En ese escenario, de “sed y hambre laboral digno”,  solo nos queda hablar “exclusivamente de opciones”, y consideramos que el cooperativismo, en el “hoy por hoy” o sea el presente, es la mejor opción.

  Mientras ellos ( funcionarios, etc) están más que satisfechos cobrando “abultados sueldos o ingresos”, que obviamente no es el caso de las mayorías interesadas, es de allí entonces que surgen “ciertas y profundas contradicciones”, y que nos llevan a generar una férrea confrontación intelectual, “sea donde sea y con quien sea”

 No es antojadizo ni caprichosa nuestra percepción, ni mucho menos aun nuestra intención.  

 El hecho o “germen revolucionario”,  de este “giro”, encuentra fundamento, en los debates que se realizaron, el 14/04/15, en la ciudad de Santa fe – Republica Argentina, específicamente en la facultad de Ciencias sociales de la UNL (Universidad Nacional del Litoral), luego de finalizada la ronda de exposiciones.

Allí ante una muy concurrida audiencia, el autor de este libro, presento una ponencia, junto a otros dirigentes y militantes, (ver video, en este sitio web) para generar una NUEVA LEY DE COOPERATIVAS en la Republica Argentina.

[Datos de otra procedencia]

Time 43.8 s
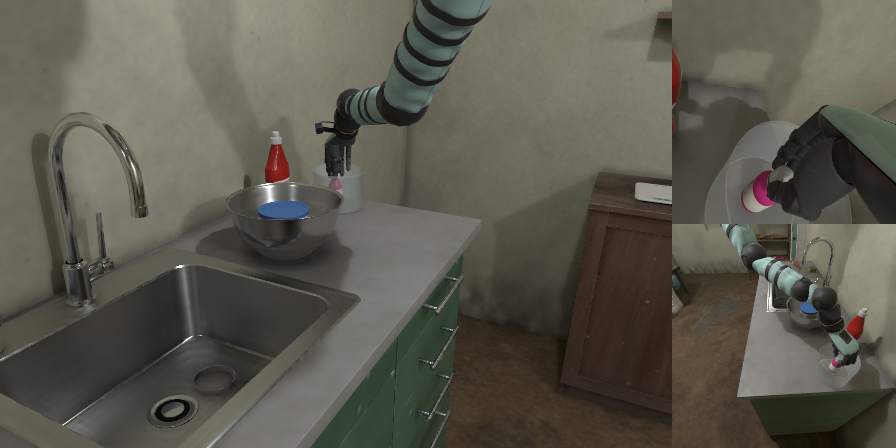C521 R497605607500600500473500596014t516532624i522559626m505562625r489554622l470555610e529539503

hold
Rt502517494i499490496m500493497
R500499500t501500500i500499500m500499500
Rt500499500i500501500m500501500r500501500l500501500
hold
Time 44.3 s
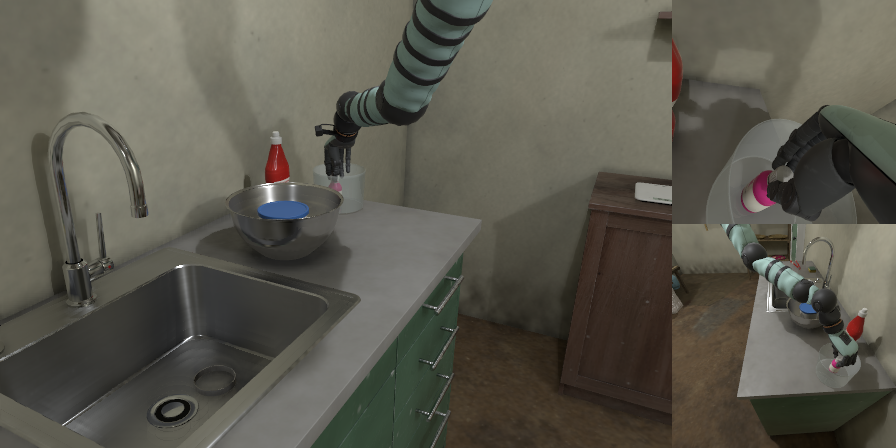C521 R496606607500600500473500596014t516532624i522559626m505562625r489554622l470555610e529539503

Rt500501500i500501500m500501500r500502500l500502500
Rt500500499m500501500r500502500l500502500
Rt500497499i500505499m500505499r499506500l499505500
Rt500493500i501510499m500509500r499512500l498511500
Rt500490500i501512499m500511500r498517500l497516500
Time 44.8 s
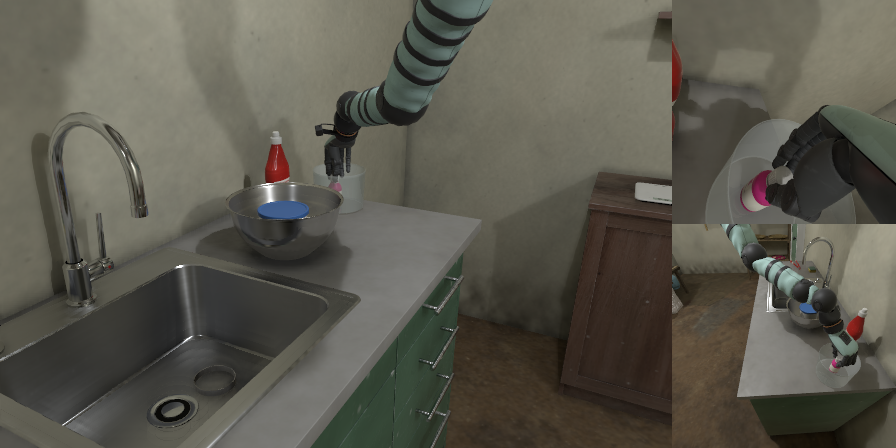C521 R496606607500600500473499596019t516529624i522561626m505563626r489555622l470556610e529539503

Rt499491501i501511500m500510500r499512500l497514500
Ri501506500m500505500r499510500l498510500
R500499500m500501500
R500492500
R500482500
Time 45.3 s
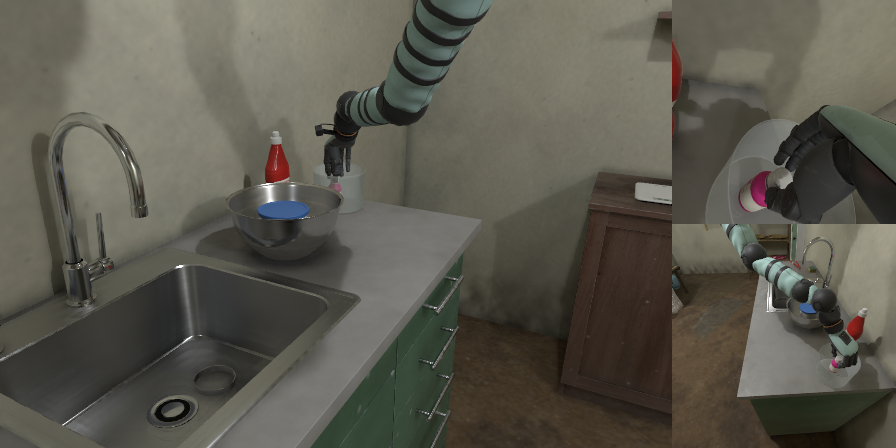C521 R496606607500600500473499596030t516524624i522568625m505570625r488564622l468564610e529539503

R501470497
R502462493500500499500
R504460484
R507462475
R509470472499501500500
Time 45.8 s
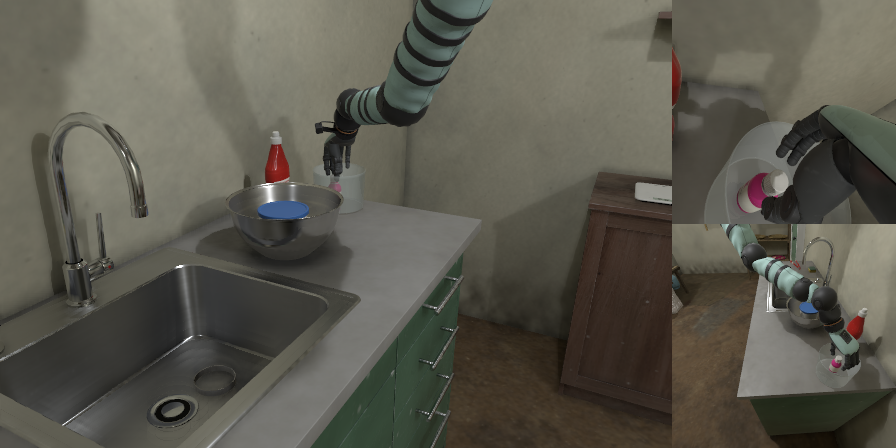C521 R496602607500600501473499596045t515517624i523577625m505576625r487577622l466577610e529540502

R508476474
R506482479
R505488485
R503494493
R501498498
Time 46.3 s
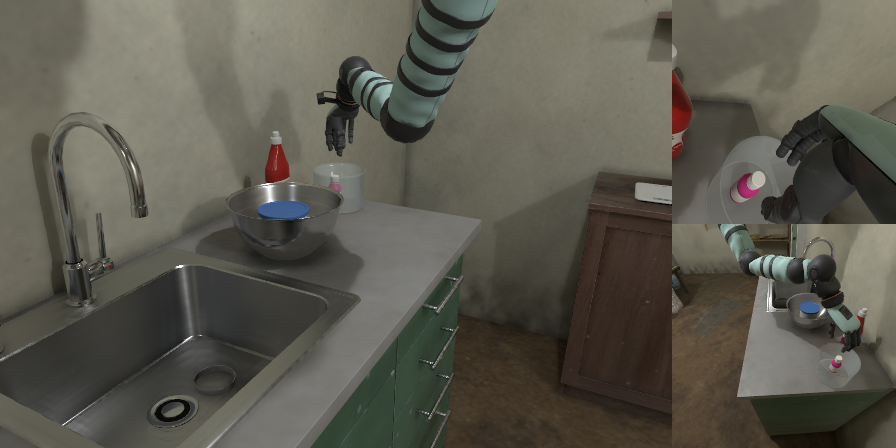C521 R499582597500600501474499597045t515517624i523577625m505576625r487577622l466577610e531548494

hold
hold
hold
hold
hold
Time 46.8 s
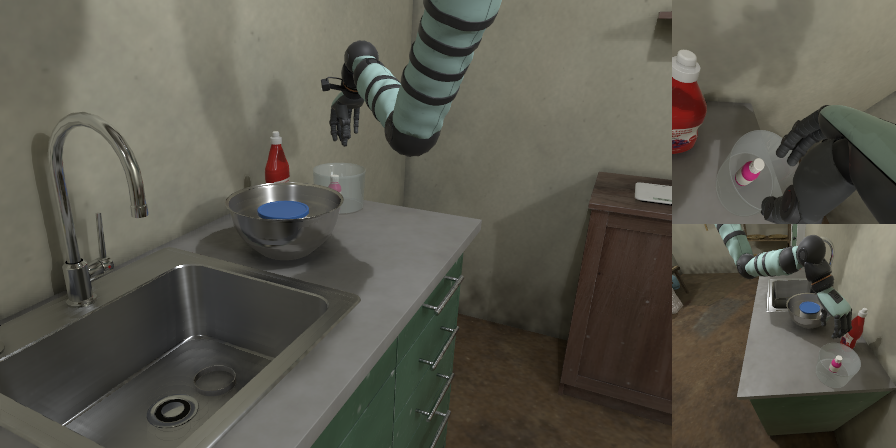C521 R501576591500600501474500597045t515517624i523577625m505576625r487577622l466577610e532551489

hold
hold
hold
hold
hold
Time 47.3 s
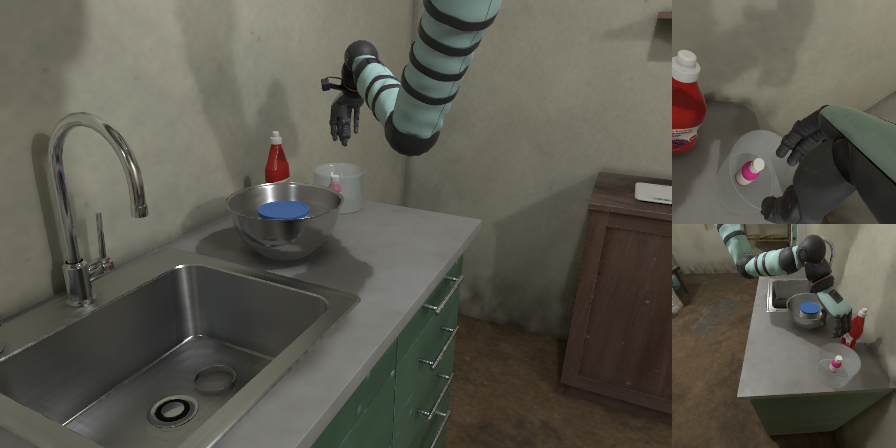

 Hubo gente que aplaudió y se mostro muy entusiasmada, pero también hubo otros sectores, que lo consideraron “muy revolucionario”,  sectores que como es clásico en la historia de cualquier movimiento, prefieren “diálogos de escritorios”, “diálogos en encuentros cerrados” sin participaciones o invitaciones al pueblo.

  Es obvio que,  la doctrina jurídica y la visión intelectual,  evidentemente no es pacifica, y es más que obvio que existen y se han planteado distintas trincheras del pensamiento y la acción.

 De dicho debate, como es lógico, han surgido distintas interpretaciones o pensamientos.

En nuestro caso, consideramos que Internet, es lo “más revolucionario”, que existe al comienzo del siglo XXI y por ello apostamos a ese camino, para elevar la conciencia social, sobre la temática del cooperativismo como opción para eliminar o neutralizar, en EL PRESENTE, las graves asimetrías económicas, sociales y culturales.